HUL is renovating its market strategy

Stung by the sustained loss of market share to regional players, Hindustan Unilever, India’s largest FMCG firm, is now drawing up district-wise distribution & pricing plans
Regional players have hit Hindustan Unilever (HUL) where it hurts the most.
Personal care products, the firm’s most profitable segment, has been losing market share consistently over the past several quarters.
The first quarter of this financial year hasn’t been too exciting either. Domestic sales grew by 12.8 per cent, with underlying volume growth of about 2 per cent. Though that was a distinct improvement as volumes had declined by about 4 per cent in the previous quarter, the country’s largest fast moving consumer goods company isn’t happy. So HUL is fighting back.

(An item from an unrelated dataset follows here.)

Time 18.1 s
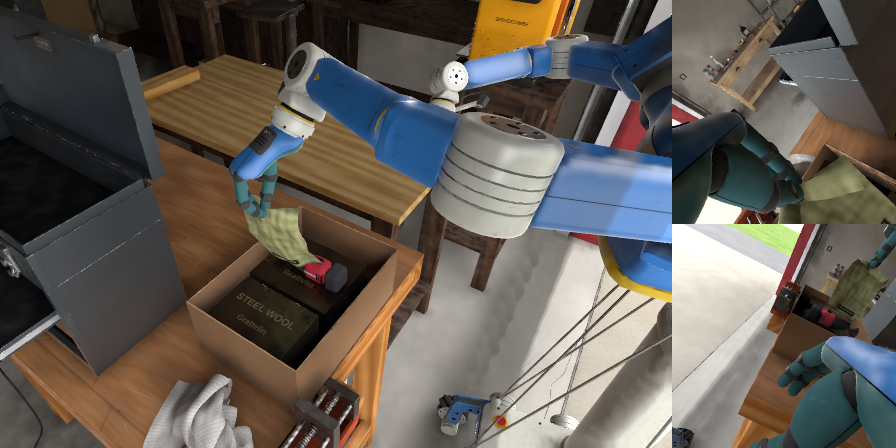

But to understand its new strategy, let’s look at what the competition has been doing of late. Chennai-based CavinKare, the second largest manufacturer and marketer of shampoo in India with brands like Chik, Nyle, Meera and Karthika, came out with single serve packs to make inroads into a market dominated by multinationals like Hindustan Unilever’s Sunsilk and Clinic All Clear.

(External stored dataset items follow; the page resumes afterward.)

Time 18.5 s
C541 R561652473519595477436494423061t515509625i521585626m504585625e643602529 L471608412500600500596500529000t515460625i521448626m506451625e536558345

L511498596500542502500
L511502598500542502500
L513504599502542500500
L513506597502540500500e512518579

Similarly, Anchor Health & Beauty Care took on HUL’s Pepsodent and Close-up by launching 100 per cent vegetarian Anchor toothpaste. It also forced the market leader to drop prices to retain consumer loyalty.
In detergents, too, smaller regional players like Ghadi, Sasa and Power have dented the volumes and market share of HUL’s Rs 2000 crore detergent brand Wheel. Likewise, in soaps, Wipro Consumer Care and Lighting’s Santoor has now become the largest soap brand in South India and Godrej Consumer Products Godrej No 1 is the market leader in the lucrative Northern market.

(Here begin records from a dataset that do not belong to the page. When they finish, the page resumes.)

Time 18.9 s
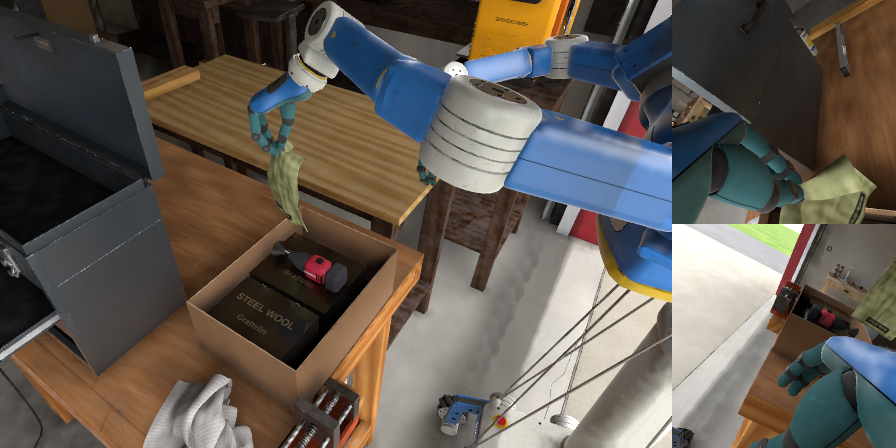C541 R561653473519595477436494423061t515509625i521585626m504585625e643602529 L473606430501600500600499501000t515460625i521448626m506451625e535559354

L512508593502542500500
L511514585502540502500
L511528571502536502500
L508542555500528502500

Stung by the loss of market share, HUL is now tweaking its go-to-market strategy by focusing on individual states and even districts. The strategy is ‘glocal’ – think global, act local. There are three key things that they are trying to do.
The first is winning state by state. Each state presents a different nature of competition and a different growth challenge whether it is increasing penetration or driving consumption through deployment of the relevant portfolio.
The state led distribution strategy will give the Anglo Dutch Unilever’s Indian unit an opportunity to play out its full portfolio of brands to arrest its falling market share and volumes as consumers were down-trading to smaller regional brands. The company is now strengthening its regional brands like Hamam in Tamil Nadu; Rexona in Andhra Pradesh and Karnataka; Breeze in the Hindi belt and Sunlight in Kerala and West Bengal.
The maker of Lifebuoy, Wheel and Lux is also playing the pricing game – it has already reduced the price of Lifebuoy by Re 1. This was necessary as the latest Nielsen data showed that Lifebuoy has lost value market share and was down 176 basis points year-on-year (y-o-y). Likewise in detergents, volumes declined 8.8 per cent y-o-y over the same period, last year.
That’s something the company wants to correct as fast as possible. The stakes are high indeed – for example, Wheel is a crucial volume grosser for the company and HUL has no option but to ensure that consumers stay with the brand.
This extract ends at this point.